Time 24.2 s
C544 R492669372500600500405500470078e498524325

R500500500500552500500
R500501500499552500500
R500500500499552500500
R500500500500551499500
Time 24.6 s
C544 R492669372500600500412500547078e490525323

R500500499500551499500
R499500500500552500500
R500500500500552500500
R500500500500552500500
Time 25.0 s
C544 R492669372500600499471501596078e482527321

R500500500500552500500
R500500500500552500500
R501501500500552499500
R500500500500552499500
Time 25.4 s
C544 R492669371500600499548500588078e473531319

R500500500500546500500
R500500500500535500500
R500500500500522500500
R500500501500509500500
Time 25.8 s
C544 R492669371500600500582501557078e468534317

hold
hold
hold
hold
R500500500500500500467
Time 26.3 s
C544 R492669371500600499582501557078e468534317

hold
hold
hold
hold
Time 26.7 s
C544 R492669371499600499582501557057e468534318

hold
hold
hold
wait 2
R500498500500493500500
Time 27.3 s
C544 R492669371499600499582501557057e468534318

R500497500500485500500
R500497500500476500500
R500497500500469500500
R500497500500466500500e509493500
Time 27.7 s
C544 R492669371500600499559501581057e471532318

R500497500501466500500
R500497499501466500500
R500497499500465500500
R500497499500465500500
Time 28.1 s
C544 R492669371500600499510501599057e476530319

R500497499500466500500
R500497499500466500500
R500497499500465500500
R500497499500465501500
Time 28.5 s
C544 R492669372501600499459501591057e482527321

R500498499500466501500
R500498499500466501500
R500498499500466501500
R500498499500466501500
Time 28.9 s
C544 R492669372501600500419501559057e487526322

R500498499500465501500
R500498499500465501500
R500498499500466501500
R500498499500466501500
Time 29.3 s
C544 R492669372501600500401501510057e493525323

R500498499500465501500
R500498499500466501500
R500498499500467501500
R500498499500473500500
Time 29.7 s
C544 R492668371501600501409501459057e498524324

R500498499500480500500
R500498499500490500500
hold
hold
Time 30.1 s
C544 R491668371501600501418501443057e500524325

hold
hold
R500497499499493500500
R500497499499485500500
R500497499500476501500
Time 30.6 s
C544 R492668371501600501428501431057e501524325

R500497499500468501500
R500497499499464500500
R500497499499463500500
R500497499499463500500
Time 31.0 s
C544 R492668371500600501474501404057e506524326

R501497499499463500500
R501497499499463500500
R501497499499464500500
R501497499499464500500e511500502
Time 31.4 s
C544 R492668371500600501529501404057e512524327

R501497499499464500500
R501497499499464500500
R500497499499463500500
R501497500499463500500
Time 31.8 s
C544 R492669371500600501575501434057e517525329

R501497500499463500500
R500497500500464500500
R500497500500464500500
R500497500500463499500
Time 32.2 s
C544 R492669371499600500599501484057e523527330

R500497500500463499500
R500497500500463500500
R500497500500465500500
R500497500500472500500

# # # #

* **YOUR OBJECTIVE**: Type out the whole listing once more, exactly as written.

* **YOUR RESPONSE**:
Time 24.2 s
C544 R492669372500600500405500470078e498524325

R500500500500552500500
R500501500499552500500
R500500500499552500500
R500500500500551499500
Time 24.6 s
C544 R492669372500600500412500547078e490525323

R500500499500551499500
R499500500500552500500
R500500500500552500500
R500500500500552500500
Time 25.0 s
C544 R492669372500600499471501596078e482527321

R500500500500552500500
R500500500500552500500
R501501500500552499500
R500500500500552499500
Time 25.4 s
C544 R492669371500600499548500588078e473531319

R500500500500546500500
R500500500500535500500
R500500500500522500500
R500500501500509500500
Time 25.8 s
C544 R492669371500600500582501557078e468534317

hold
hold
hold
hold
R500500500500500500467
Time 26.3 s
C544 R492669371500600499582501557078e468534317

hold
hold
hold
hold
Time 26.7 s
C544 R492669371499600499582501557057e468534318

hold
hold
hold
wait 2
R500498500500493500500
Time 27.3 s
C544 R492669371499600499582501557057e468534318

R500497500500485500500
R500497500500476500500
R500497500500469500500
R500497500500466500500e509493500
Time 27.7 s
C544 R492669371500600499559501581057e471532318

R500497500501466500500
R500497499501466500500
R500497499500465500500
R500497499500465500500
Time 28.1 s
C544 R492669371500600499510501599057e476530319

R500497499500466500500
R500497499500466500500
R500497499500465500500
R500497499500465501500
Time 28.5 s
C544 R492669372501600499459501591057e482527321

R500498499500466501500
R500498499500466501500
R500498499500466501500
R500498499500466501500
Time 28.9 s
C544 R492669372501600500419501559057e487526322

R500498499500465501500
R500498499500465501500
R500498499500466501500
R500498499500466501500
Time 29.3 s
C544 R492669372501600500401501510057e493525323

R500498499500465501500
R500498499500466501500
R500498499500467501500
R500498499500473500500
Time 29.7 s
C544 R492668371501600501409501459057e498524324

R500498499500480500500
R500498499500490500500
hold
hold
Time 30.1 s
C544 R491668371501600501418501443057e500524325

hold
hold
R500497499499493500500
R500497499499485500500
R500497499500476501500
Time 30.6 s
C544 R492668371501600501428501431057e501524325

R500497499500468501500
R500497499499464500500
R500497499499463500500
R500497499499463500500
Time 31.0 s
C544 R492668371500600501474501404057e506524326

R501497499499463500500
R501497499499463500500
R501497499499464500500
R501497499499464500500e511500502
Time 31.4 s
C544 R492668371500600501529501404057e512524327

R501497499499464500500
R501497499499464500500
R500497499499463500500
R501497500499463500500
Time 31.8 s
C544 R492669371500600501575501434057e517525329

R501497500499463500500
R500497500500464500500
R500497500500464500500
R500497500500463499500
Time 32.2 s
C544 R492669371499600500599501484057e523527330

R500497500500463499500
R500497500500463500500
R500497500500465500500
R500497500500472500500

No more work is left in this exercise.